Future loss of income

  1. I would have awarded the plaintiff the difference between the award rate for a storeman and his pre‑accident rate to the age of 55 years, applying the multiplier of 632.1.  It is said on his behalf that he would have worked as an airleg miner to the age of 55 years.  I would have discounted this by 6 per cent to allow for ordinary contingencies - he may not have worked to the age of 55 years in this classification, this being underground mining work; and he may obtain more remunerative work than that of storeman - for example, truck driving.  On the other hand, he may have worked overtime, with consequential increase in income, as an airleg miner. 

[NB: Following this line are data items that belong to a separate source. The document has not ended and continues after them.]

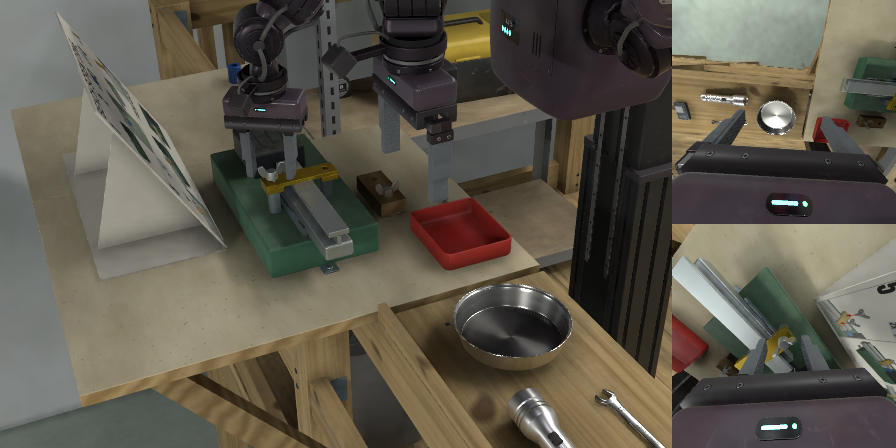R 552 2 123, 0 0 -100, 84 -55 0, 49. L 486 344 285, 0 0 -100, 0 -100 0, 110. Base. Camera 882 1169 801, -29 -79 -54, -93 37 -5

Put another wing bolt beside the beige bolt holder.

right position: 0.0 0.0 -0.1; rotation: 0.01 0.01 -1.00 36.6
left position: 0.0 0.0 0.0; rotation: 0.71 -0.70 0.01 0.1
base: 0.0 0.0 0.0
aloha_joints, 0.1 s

  2. Thereafter I would make no award. 

  3. Under this head the appropriate award is $338,575. 

Future medical and pharmaceutical costs

  1. I would have made no award under this head. 

Superannuation

  1. I would have awarded superannuation for past loss of income calculated at the following rates as sought on his behalf -

    1 July 1995 to 30 June 1998 (152 weeks) 6% - $2,534

    1 July 1998 to 30 June 2000 (104 weeks) 7% - $4,385

    30 June to 6 November 2000 (18 weeks) 8% - $1,486

  2. I would have awarded past superannuation lost in the sum of $8,405. 

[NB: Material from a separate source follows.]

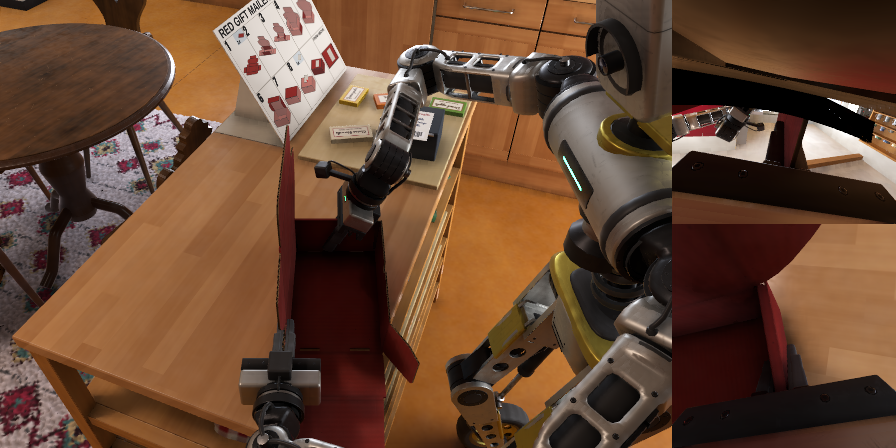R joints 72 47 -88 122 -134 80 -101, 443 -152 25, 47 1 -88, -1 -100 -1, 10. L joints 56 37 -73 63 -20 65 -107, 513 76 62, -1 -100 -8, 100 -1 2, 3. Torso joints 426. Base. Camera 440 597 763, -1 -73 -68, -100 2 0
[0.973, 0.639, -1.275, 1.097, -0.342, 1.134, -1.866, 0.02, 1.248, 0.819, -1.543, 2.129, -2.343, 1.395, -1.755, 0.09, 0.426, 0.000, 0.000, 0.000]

  3. I would have awarded future superannuation from 6 November 2000 for 21 years at 8 per cent and apply the multiplier of 632.1. 

  4. The loss of future superannuation is $49,665. 

Heads of damages

Interest

  1. I would have awarded interest at the rate of 5 per cent per annum on the past loss of income after deduction of workers' compensation payments. 

Conclusion

  1. In the result the claim is dismissed.